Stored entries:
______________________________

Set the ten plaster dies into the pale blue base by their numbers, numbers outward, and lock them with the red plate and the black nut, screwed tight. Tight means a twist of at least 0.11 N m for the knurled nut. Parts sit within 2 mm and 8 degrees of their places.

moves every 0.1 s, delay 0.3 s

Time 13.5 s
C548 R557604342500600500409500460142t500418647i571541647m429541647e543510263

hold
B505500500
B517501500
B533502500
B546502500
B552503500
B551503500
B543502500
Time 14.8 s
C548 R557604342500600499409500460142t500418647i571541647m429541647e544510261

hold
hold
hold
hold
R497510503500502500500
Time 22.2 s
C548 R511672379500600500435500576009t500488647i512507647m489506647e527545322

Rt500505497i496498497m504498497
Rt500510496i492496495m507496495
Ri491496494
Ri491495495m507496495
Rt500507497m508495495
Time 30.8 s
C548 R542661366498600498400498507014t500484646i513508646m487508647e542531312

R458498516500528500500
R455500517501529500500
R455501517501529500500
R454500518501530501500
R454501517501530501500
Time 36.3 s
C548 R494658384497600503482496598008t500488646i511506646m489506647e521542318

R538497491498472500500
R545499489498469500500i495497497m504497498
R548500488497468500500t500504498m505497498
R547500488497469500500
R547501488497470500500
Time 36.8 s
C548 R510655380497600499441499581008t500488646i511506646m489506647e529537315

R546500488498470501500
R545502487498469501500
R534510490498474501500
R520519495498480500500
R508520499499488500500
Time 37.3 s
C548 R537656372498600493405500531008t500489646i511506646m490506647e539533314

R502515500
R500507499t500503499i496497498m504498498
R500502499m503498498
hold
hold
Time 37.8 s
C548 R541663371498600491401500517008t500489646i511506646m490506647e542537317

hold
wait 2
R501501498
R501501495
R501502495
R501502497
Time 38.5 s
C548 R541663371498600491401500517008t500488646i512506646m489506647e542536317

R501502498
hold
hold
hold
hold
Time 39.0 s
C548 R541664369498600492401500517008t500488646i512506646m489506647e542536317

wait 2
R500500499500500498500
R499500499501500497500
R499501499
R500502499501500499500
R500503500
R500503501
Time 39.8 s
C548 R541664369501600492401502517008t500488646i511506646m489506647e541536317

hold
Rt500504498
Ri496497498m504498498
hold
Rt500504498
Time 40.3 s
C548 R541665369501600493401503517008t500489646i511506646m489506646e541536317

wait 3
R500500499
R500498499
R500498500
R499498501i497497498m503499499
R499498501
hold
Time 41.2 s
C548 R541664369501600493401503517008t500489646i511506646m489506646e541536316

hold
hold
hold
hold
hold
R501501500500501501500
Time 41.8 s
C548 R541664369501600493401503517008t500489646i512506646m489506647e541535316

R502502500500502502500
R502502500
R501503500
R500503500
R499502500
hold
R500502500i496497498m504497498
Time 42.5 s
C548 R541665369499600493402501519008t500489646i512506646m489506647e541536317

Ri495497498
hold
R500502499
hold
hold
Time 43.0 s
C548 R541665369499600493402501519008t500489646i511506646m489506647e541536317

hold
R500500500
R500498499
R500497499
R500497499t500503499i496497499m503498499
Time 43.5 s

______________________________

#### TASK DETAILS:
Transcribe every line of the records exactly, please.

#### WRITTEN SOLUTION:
Set the ten plaster dies into the pale blue base by their numbers, numbers outward, and lock them with the red plate and the black nut, screwed tight. Tight means a twist of at least 0.11 N m for the knurled nut. Parts sit within 2 mm and 8 degrees of their places.

moves every 0.1 s, delay 0.3 s

Time 13.5 s
C548 R557604342500600500409500460142t500418647i571541647m429541647e543510263

hold
B505500500
B517501500
B533502500
B546502500
B552503500
B551503500
B543502500
Time 14.8 s
C548 R557604342500600499409500460142t500418647i571541647m429541647e544510261

hold
hold
hold
hold
R497510503500502500500
Time 22.2 s
C548 R511672379500600500435500576009t500488647i512507647m489506647e527545322

Rt500505497i496498497m504498497
Rt500510496i492496495m507496495
Ri491496494
Ri491495495m507496495
Rt500507497m508495495
Time 30.8 s
C548 R542661366498600498400498507014t500484646i513508646m487508647e542531312

R458498516500528500500
R455500517501529500500
R455501517501529500500
R454500518501530501500
R454501517501530501500
Time 36.3 s
C548 R494658384497600503482496598008t500488646i511506646m489506647e521542318

R538497491498472500500
R545499489498469500500i495497497m504497498
R548500488497468500500t500504498m505497498
R547500488497469500500
R547501488497470500500
Time 36.8 s
C548 R510655380497600499441499581008t500488646i511506646m489506647e529537315

R546500488498470501500
R545502487498469501500
R534510490498474501500
R520519495498480500500
R508520499499488500500
Time 37.3 s
C548 R537656372498600493405500531008t500489646i511506646m490506647e539533314

R502515500
R500507499t500503499i496497498m504498498
R500502499m503498498
hold
hold
Time 37.8 s
C548 R541663371498600491401500517008t500489646i511506646m490506647e542537317

hold
wait 2
R501501498
R501501495
R501502495
R501502497
Time 38.5 s
C548 R541663371498600491401500517008t500488646i512506646m489506647e542536317

R501502498
hold
hold
hold
hold
Time 39.0 s
C548 R541664369498600492401500517008t500488646i512506646m489506647e542536317

wait 2
R500500499500500498500
R499500499501500497500
R499501499
R500502499501500499500
R500503500
R500503501
Time 39.8 s
C548 R541664369501600492401502517008t500488646i511506646m489506647e541536317

hold
Rt500504498
Ri496497498m504498498
hold
Rt500504498
Time 40.3 s
C548 R541665369501600493401503517008t500489646i511506646m489506646e541536317

wait 3
R500500499
R500498499
R500498500
R499498501i497497498m503499499
R499498501
hold
Time 41.2 s
C548 R541664369501600493401503517008t500489646i511506646m489506646e541536316

hold
hold
hold
hold
hold
R501501500500501501500
Time 41.8 s
C548 R541664369501600493401503517008t500489646i512506646m489506647e541535316

R502502500500502502500
R502502500
R501503500
R500503500
R499502500
hold
R500502500i496497498m504497498
Time 42.5 s
C548 R541665369499600493402501519008t500489646i512506646m489506647e541536317

Ri495497498
hold
R500502499
hold
hold
Time 43.0 s
C548 R541665369499600493402501519008t500489646i511506646m489506647e541536317

hold
R500500500
R500498499
R500497499
R500497499t500503499i496497499m503498499
Time 43.5 s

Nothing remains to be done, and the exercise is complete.